Lunch Prep: Burrito Bowls
When I was single, living in my first apartment and working as a copywriter at my first job, Sundays were reserved for meal prepping. I honestly didn’t have much going on back then, so I could enjoy the luxury of taking an entire day to prep meals for the week.
Six years later, I’m married, own a house, have three dogs and am working as a content writer for a marketing/public relations agency. When it comes to the weekend, the obligatory chores are in the mix, but otherwise I just want to relax, curl up with a good book and spend time with my four boys (husband Ed and dogs Cooper, Winston and Beau). Meal prepping just isn’t as fun as it used to be!
My work days are pretty busy, and I typically end up eating at my desk. If I don’t prep meals, I’ll generally order Postmates, which may or may not be the healthiest option. So, in an effort to “be healthy,” last Sunday I bit the bullet and dug out the old Tupperware containers.

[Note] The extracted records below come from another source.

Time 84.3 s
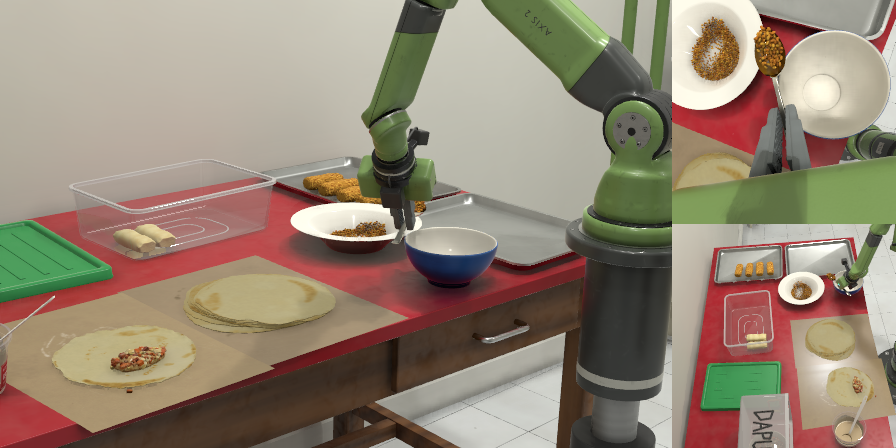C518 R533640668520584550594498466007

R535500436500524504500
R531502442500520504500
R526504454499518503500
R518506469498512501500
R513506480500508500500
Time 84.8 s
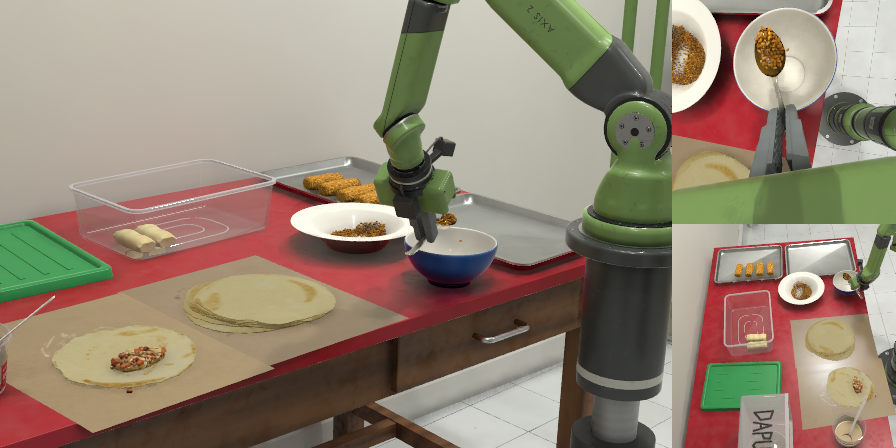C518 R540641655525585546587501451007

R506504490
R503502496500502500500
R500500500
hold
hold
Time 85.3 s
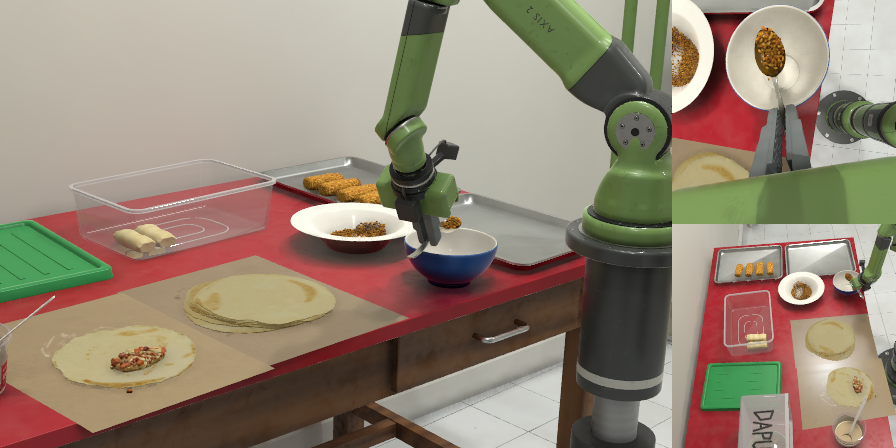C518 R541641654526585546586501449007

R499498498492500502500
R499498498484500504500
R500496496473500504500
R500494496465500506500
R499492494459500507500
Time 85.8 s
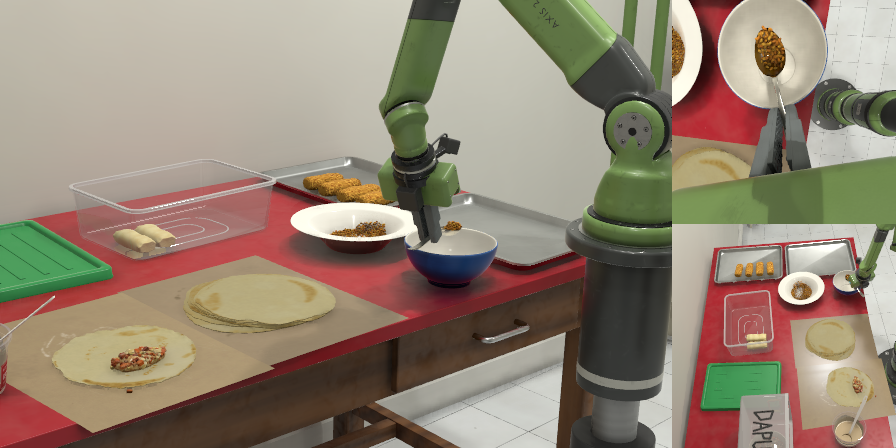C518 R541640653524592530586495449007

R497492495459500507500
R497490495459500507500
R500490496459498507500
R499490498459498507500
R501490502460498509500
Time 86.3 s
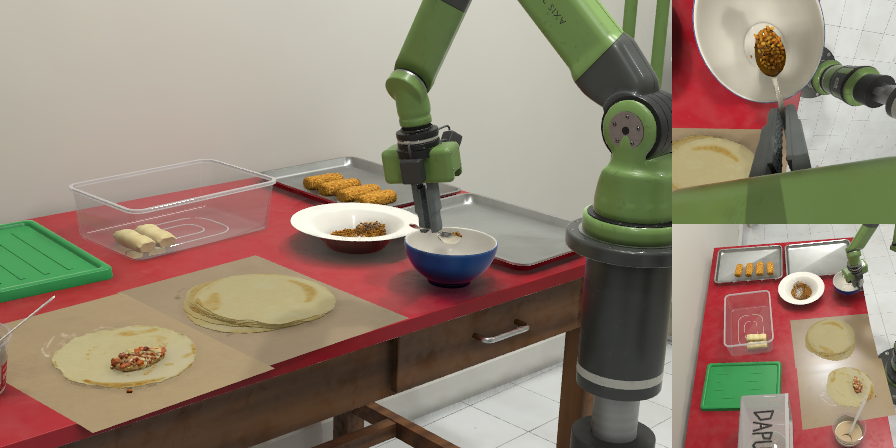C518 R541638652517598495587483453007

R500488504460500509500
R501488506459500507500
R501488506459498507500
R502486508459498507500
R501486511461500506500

I started with a super easy recipe I knew I would look forward to eating each day: Burrito Bowls. When I make a burrito bowl, I think about what I might order from Chipotle and go from there. These bowls feature brown rice + quinoa, a bean/hominy salsa, sautéed poblano peppers + onions and a simple creamy avocado sauce. As far as meal prepping goes, these bowls come together pretty quickly.
Do you lunch prep? Are you interested in lunch prepping? Give it a go and try out these tasty Burrito Bowls!
INGREDIENTS
1 c. uncooked brown rice
1 c. uncooked quinoa
1/2 red onion, diced
1/2 red onion, cut into chunks
1 yellow onion, cut into chunks
3 poblano peppers, cut into chunks
5 cloves garlic, minced
3 - 14.5 oz. cans dark red kidney beans, drained & rinsed
2 - 14.5 oz. cans golden hominy, drained & rinsed
1 serrano pepper, minced
Juice of one lime
1 bunch cilantro, chopped
1 T. olive oil
2 t. cumin powder
2 t. chili powder
1 head of romaine lettuce, shredded
1 - 5.3 oz. container of Greek yogurt
1 - 10 oz. container of Wholly Guacamole Avocado Verde Dip
Salt & pepper, to taste
STEPS
1) Cook the rice and the quinoa according to package directions. Set aside.

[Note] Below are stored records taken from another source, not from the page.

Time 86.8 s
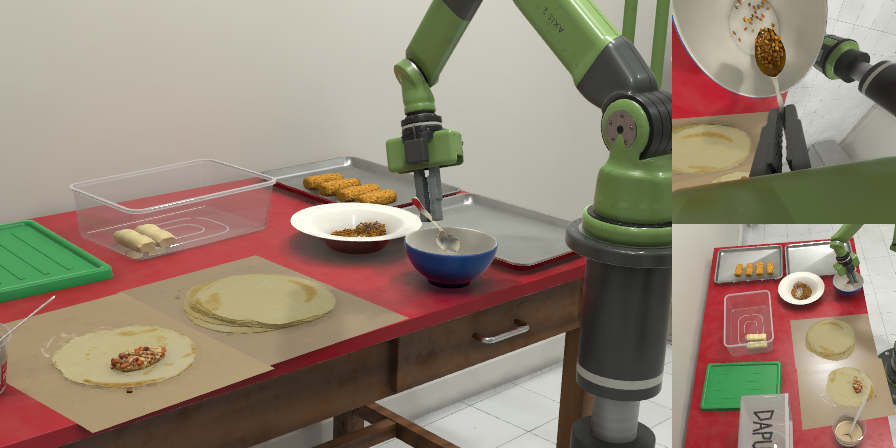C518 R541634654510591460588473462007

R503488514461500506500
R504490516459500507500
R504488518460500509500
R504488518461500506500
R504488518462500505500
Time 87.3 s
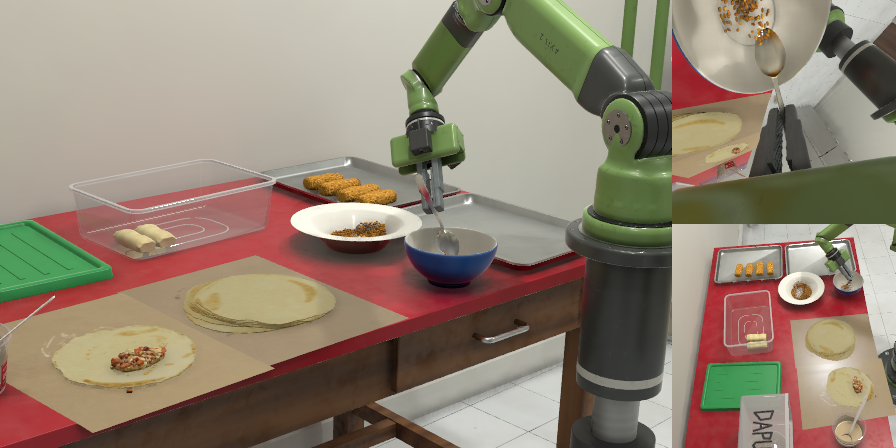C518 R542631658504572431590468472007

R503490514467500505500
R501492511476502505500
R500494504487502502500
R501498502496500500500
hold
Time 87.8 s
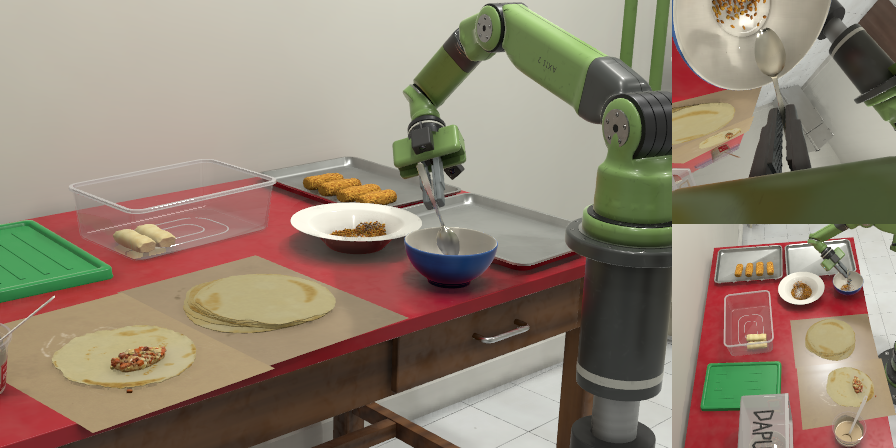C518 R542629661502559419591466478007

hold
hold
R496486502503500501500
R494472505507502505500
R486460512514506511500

2) Drain the beans and hominy and pour into a large bowl. Add the diced red onion, serrano pepper, cilantro and lime juice to the bowl. Season with lots of freshly cracked black pepper + a pinch of salt. Stir well to combine.

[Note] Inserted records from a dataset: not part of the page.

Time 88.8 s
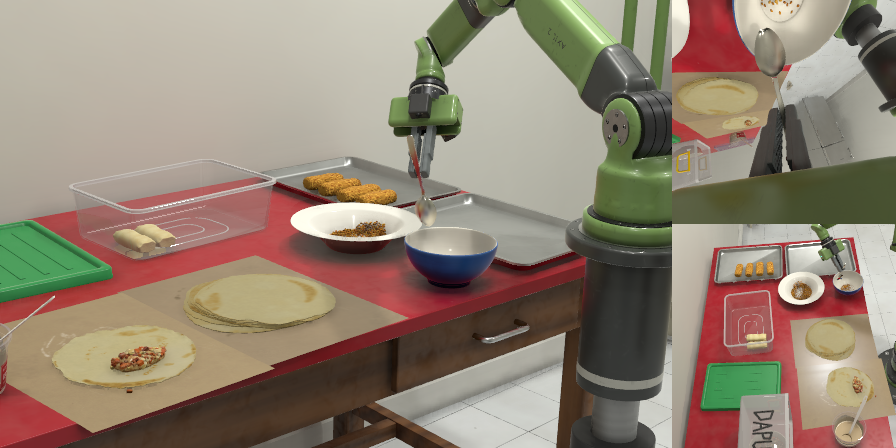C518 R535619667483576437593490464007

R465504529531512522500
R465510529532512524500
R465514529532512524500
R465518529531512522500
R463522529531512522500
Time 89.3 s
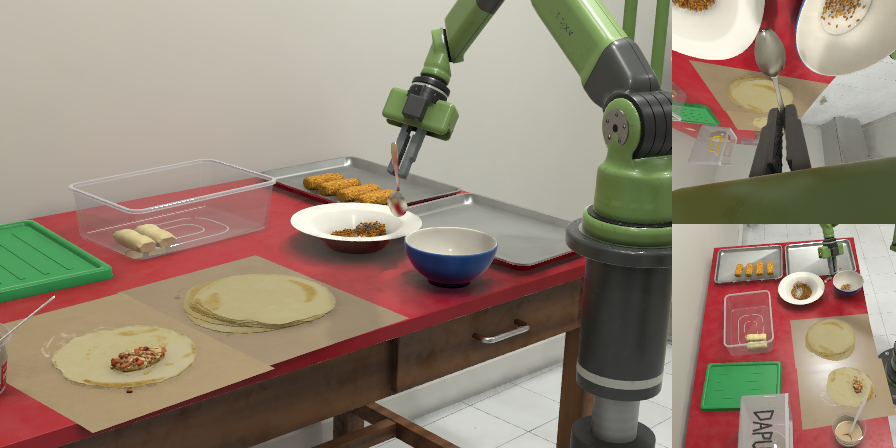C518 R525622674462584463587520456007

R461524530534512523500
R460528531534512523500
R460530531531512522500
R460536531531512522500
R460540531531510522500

3) Heat the olive oil in a large pan over medium-high heat. Add the remaining red onion, the yellow onion, poblano peppers, garlic, cumin and chili. Toss well so the veggies are coated in the spices. Cook for five minutes, stirring occasionally, then reduce heat to medium and cook another five minutes. Remove from heat.
4) In a separate bowl, combine the Greek yogurt with the Avocado Verde Dip. Mix well to combine.
5) Gather your meal prep containers. In each container, add 1/3 c. brown rice, 1/3 c. quinoa, 1/2 c. bean/hominy salsa, 1/3 c. roasted veggies and a handful of shredded lettuce. Drizzle the avocado yogurt dressing over each bowl, or, to make sure the lettuce stays crispy, pour the dressing into separate containers.